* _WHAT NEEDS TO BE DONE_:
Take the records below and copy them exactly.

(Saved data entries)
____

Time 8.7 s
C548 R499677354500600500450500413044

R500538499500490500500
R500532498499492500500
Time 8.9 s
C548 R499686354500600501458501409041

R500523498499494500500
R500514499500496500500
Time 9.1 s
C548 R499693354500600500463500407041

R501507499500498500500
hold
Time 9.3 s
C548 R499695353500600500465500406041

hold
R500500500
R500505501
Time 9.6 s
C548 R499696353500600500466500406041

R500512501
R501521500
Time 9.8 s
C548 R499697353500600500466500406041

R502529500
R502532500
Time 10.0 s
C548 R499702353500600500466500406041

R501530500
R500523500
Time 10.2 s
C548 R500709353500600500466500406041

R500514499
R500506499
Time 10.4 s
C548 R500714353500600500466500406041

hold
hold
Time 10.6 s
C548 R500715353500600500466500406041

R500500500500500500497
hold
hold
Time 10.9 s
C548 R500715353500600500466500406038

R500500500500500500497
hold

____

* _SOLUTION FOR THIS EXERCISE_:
Time 8.7 s
C548 R499677354500600500450500413044

R500538499500490500500
R500532498499492500500
Time 8.9 s
C548 R499686354500600501458501409041

R500523498499494500500
R500514499500496500500
Time 9.1 s
C548 R499693354500600500463500407041

R501507499500498500500
hold
Time 9.3 s
C548 R499695353500600500465500406041

hold
R500500500
R500505501
Time 9.6 s
C548 R499696353500600500466500406041

R500512501
R501521500
Time 9.8 s
C548 R499697353500600500466500406041

R502529500
R502532500
Time 10.0 s
C548 R499702353500600500466500406041

R501530500
R500523500
Time 10.2 s
C548 R500709353500600500466500406041

R500514499
R500506499
Time 10.4 s
C548 R500714353500600500466500406041

hold
hold
Time 10.6 s
C548 R500715353500600500466500406041

R500500500500500500497
hold
hold
Time 10.9 s
C548 R500715353500600500466500406038

R500500500500500500497
hold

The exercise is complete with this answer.